Willing to break Norquist's pledge

The other "fiscal cliff"-related development over the long holiday weekend was that more Republicans said they were willing to break Grover Norquist's pledge not to raise taxes, the National Journal writes.

"I think Grover is wrong when it comes to 'We can't cap deductions and buy down debt,'" Graham said on ABC. "I will violate the pledge, long story short, for the good of the country, only if Democrats will do entitlement reform."

That followed these comments from Sen. Saxby Chambliss. "I care more about my country than I do about a 20-year-old pledge."
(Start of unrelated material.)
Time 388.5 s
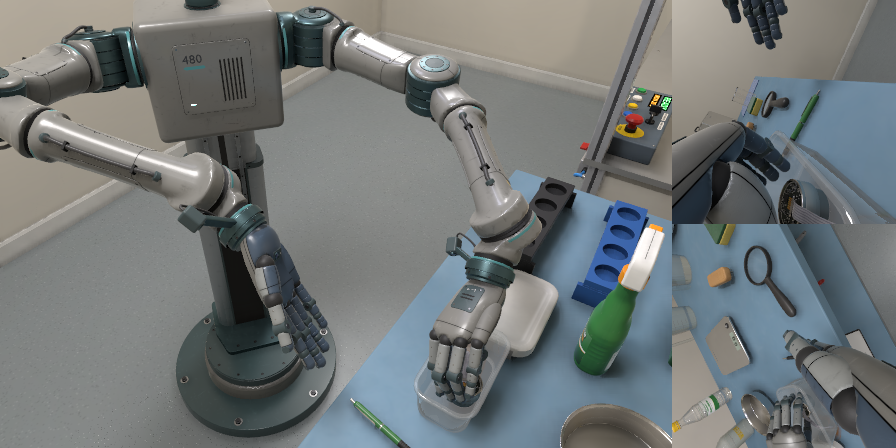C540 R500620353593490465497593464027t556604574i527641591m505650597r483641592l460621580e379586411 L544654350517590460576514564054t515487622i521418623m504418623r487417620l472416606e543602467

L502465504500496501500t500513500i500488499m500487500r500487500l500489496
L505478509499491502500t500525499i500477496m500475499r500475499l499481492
But here's the thing: These statements are coming from Senate Republicans, not House Republicans who have to worry more about primaries than general contests. The exception here is Rep. Peter King of New York, who said on "Meet the Press": "I agree entirely with Saxby Chambliss: A pledge you signed 20 years ago, 18 years ago, is for that Congress. ... I think everything should be on the table." Then again, King isn't your typical House Republican.

Folks, don't get caught up in the Conventional Wisdom trap of the Senate. Right now, these senators are nothing more than elected pundits. The talks are between the White House and House Republicans.